Pakistan. Fuori pericolo la piccola Malala ferita dai talebani
E’ fuori pericolo, ma resta in terapia intensiva Malala Yousafzai, la ragazzina pakistana
di 14 anni, attivista dei diritti umani, ferita martedì, a Mingora, nella regione
di Swat, con due colpi di pistola da un commando di talebani, mentre usciva da scuola.
La piccola è stata trasferita in un ospedale di Rawalpindi. Netta la condanna della
Comunità internazionale. Il governo della provincia pakistana di Khyber-Pakhtunkhwa,
dove è stato sferrato l'agguato contro la piccola, ha annunciato una ricompensa da
10 milioni di rupie circa 81mila euro - per chi collaborerà nell'identificazione dei
responsabili. Massimiliano Menichetti:
Sono ore decisive
per capire se uno dei due proiettili, sparati dalla furia talebana, martedì, che ha
colpito alla testa Malala Yousafzai, possa averle causato dei danni al cervello. All’età
di 11 anni, Malala, ha aperto un blog denunciando la “barbarie” talebana, ed ora sono
migliaia in tutto il mondo a pregare, a sperare che la piccola attivista si svegli
da questo orrendo incubo. I medici ribadiscono che è fuori pericolo di morte ed oggi
è stata trasportata, in terapia intensiva, a Rawalpindi, dopo aver subito un’operazione
di oltre tre ore in un ospedale, altamente specializzato, di Peshawar.
Le autorità
pakistane sarebbero già sulle tracce degli attentatori. Il capo di Stato Maggiore
dell'Esercito, generale Ashfaq Parvez Kayani, ha ribadito che “con l'attacco a Malala
i terroristi hanno dimostrato di non aver alcun rispetto per la vita, che lei non
è solo una persona, ma un'icona di coraggio e speranza”. “Ci rifiutiamo di piegarci
di fronte al terrorismo”, ha sottolineato.
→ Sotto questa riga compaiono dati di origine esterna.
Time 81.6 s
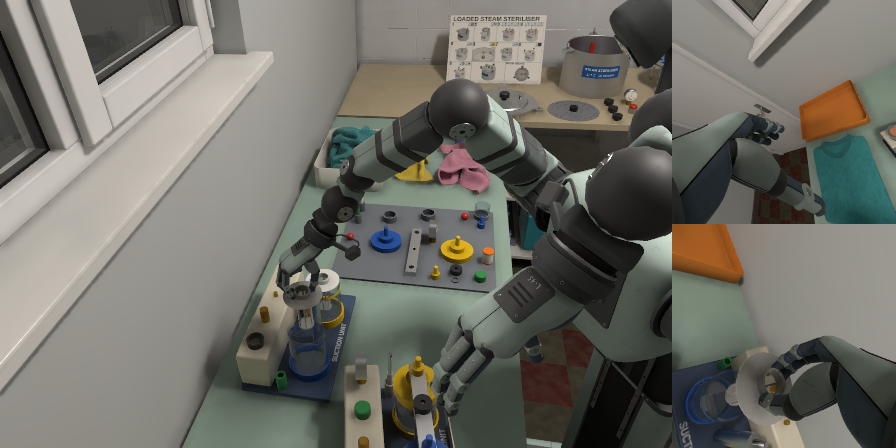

Molte le manifestazioni in Pakistan
contro i talebani, l’ultima ieri sera a Lahore, nella parte orientale del Paese, dove
sono stati intonati slogan contro i terroristi. Unanime la condanna della comunità
internazionale, il segretario generale dell’Onu, Ban Ki-moon, si è detto “indignato”.
Dura
anche la posizione espressa dall’Unicef che chiede tutele per tutti i bambini. Ne
abbiamo parlato con Andrea Iacomini portavoce di Unicef Italia:
R. – L’Unicef
condanna fermamente l’attentato a Malala, abbiamo esortato tutte le parti affinché
si rispettino i diritti di tutti i bambini. Proprio nel mese di dicembre 2011 – e
mi preme ricordarlo – Malala è stata premiata dal governo pachistano con il Premio
nazionale per la pace. E una bambina coraggiosa, una bambina che apre un blog in cui
parla di diritti, anche quello all’istruzione. Non dimentichiamo che in Pakistan ci
sono 20 milioni di bambini che sono fuori dal sistema scolastico e anche con l’istruzione
e con la conoscenza si sconfiggono piaghe come quelle che portano a questi atti orribili.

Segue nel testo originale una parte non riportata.